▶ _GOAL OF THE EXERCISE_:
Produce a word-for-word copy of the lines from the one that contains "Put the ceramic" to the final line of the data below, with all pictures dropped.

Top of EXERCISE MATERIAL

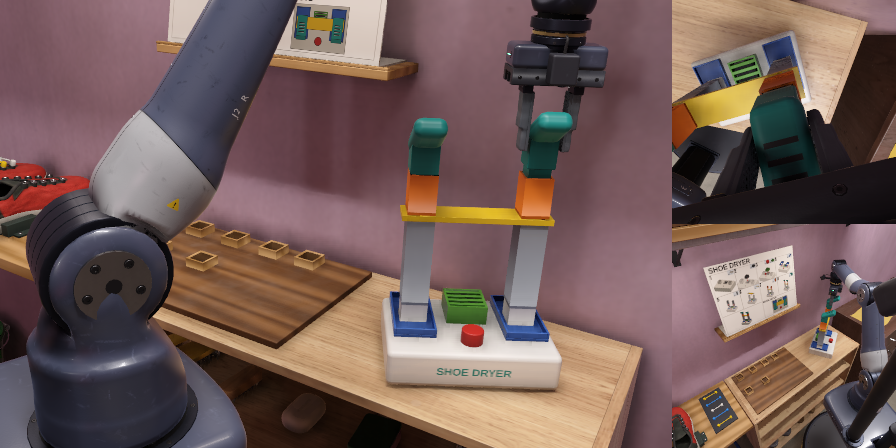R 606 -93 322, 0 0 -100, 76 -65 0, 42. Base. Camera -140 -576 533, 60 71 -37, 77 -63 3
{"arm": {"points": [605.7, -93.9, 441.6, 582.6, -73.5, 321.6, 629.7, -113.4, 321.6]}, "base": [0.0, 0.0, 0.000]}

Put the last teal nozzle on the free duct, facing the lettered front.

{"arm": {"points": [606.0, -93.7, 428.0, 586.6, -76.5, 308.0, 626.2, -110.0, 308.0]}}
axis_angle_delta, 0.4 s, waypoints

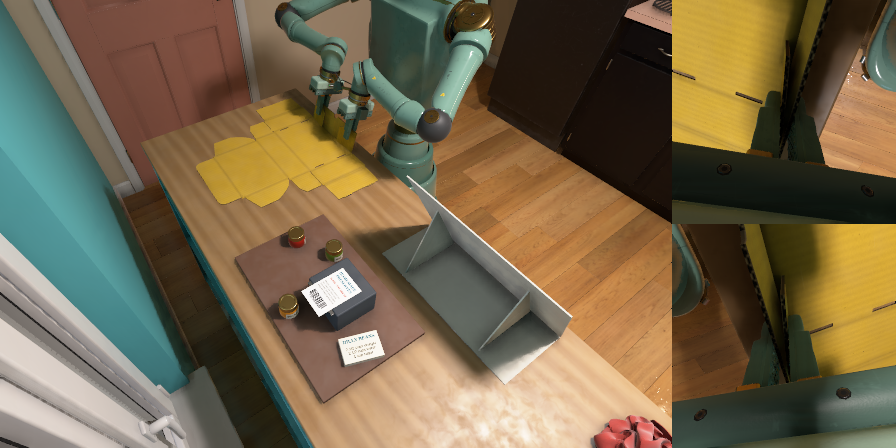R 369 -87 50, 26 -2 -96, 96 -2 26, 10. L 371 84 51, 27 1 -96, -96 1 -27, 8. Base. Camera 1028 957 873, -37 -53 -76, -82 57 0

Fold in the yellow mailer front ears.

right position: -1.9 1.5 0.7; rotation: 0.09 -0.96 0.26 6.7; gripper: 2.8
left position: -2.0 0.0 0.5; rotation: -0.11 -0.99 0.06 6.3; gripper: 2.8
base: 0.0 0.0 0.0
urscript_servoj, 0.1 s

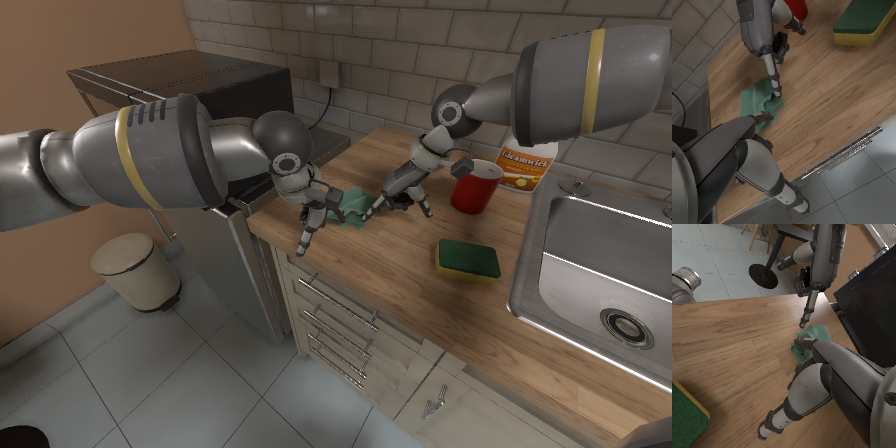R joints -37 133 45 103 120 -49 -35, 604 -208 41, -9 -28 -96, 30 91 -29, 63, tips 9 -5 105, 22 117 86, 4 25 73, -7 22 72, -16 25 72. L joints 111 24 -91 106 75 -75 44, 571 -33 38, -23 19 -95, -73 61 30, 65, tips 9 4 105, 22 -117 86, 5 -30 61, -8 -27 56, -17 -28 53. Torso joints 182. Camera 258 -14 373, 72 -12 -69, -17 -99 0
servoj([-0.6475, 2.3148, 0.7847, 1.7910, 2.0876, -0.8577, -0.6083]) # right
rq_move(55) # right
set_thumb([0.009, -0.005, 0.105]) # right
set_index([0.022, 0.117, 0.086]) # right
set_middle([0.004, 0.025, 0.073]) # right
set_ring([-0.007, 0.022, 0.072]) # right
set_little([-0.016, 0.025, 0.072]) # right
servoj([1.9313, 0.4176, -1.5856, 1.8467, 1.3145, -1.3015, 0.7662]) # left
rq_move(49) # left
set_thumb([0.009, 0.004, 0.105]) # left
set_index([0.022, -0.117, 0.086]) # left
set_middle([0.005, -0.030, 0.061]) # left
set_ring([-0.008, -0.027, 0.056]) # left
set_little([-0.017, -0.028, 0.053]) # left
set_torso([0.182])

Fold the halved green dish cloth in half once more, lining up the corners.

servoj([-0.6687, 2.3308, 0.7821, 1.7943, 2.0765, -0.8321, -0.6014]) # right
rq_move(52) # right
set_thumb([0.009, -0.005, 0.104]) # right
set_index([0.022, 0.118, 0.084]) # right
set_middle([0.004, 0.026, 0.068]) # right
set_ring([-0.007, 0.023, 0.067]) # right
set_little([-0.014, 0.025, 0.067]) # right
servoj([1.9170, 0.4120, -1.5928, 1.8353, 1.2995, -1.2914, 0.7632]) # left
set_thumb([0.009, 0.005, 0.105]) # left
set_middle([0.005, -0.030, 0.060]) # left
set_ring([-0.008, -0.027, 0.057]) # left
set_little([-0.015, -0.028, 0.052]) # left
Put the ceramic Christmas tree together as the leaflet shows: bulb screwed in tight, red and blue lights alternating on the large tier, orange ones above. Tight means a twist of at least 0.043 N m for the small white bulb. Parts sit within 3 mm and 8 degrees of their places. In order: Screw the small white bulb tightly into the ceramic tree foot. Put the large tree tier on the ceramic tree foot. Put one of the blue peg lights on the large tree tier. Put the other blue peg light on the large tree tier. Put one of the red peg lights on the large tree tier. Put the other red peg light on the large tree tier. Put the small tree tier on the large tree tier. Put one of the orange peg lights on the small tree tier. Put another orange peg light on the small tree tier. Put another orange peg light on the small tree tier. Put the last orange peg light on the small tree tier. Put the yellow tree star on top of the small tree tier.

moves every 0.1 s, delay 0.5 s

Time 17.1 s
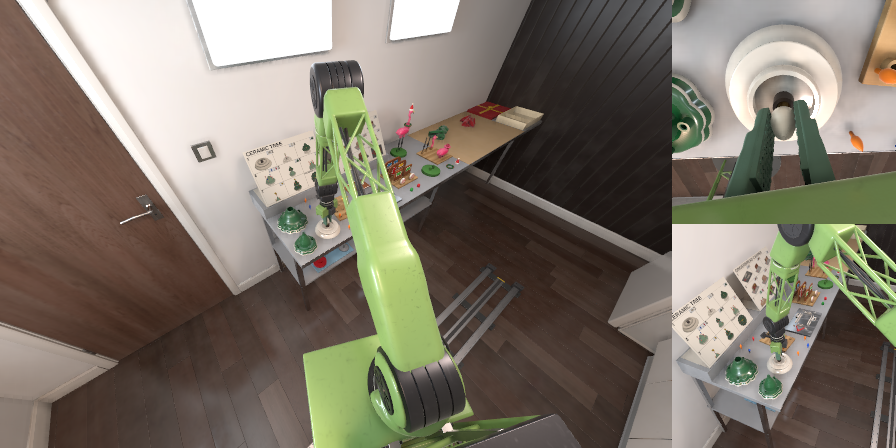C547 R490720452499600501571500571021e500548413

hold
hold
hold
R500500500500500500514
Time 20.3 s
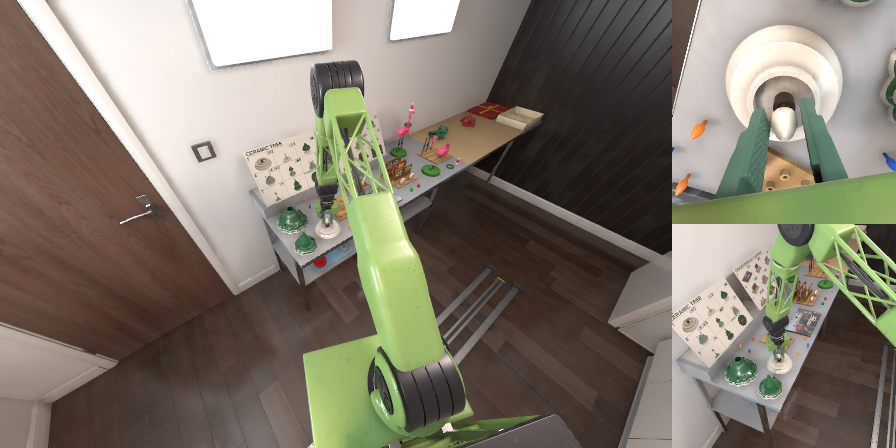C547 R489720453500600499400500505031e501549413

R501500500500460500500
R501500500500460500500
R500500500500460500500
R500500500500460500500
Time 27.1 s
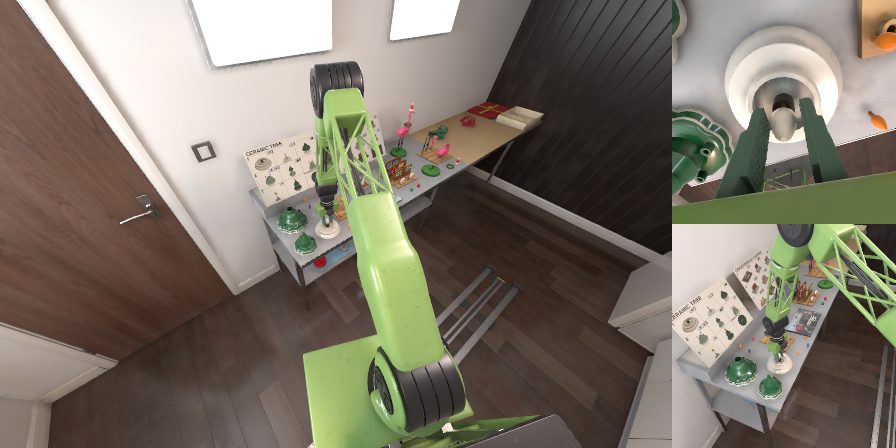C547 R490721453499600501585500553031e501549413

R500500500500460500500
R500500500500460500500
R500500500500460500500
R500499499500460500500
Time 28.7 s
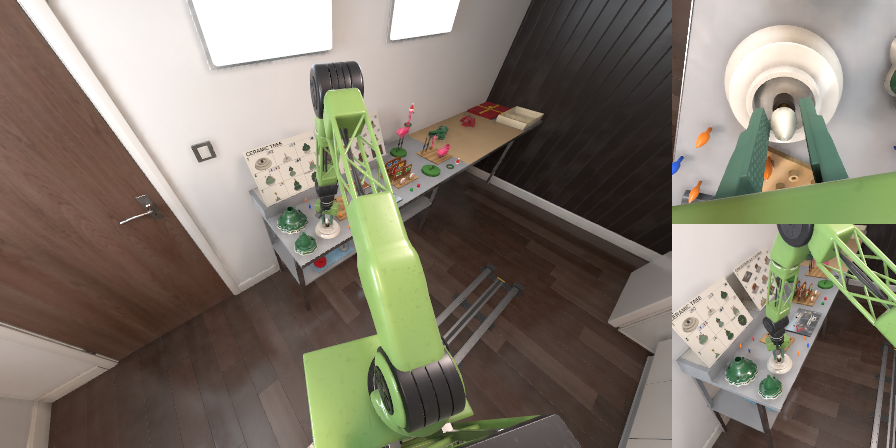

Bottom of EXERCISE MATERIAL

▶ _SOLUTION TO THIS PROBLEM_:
Put the ceramic Christmas tree together as the leaflet shows: bulb screwed in tight, red and blue lights alternating on the large tier, orange ones above. Tight means a twist of at least 0.043 N m for the small white bulb. Parts sit within 3 mm and 8 degrees of their places. In order: Screw the small white bulb tightly into the ceramic tree foot. Put the large tree tier on the ceramic tree foot. Put one of the blue peg lights on the large tree tier. Put the other blue peg light on the large tree tier. Put one of the red peg lights on the large tree tier. Put the other red peg light on the large tree tier. Put the small tree tier on the large tree tier. Put one of the orange peg lights on the small tree tier. Put another orange peg light on the small tree tier. Put another orange peg light on the small tree tier. Put the last orange peg light on the small tree tier. Put the yellow tree star on top of the small tree tier.

moves every 0.1 s, delay 0.5 s

Time 17.1 s
C547 R490720452499600501571500571021e500548413

hold
hold
hold
R500500500500500500514
Time 20.3 s
C547 R489720453500600499400500505031e501549413

R501500500500460500500
R501500500500460500500
R500500500500460500500
R500500500500460500500
Time 27.1 s
C547 R490721453499600501585500553031e501549413

R500500500500460500500
R500500500500460500500
R500500500500460500500
R500499499500460500500
Time 28.7 s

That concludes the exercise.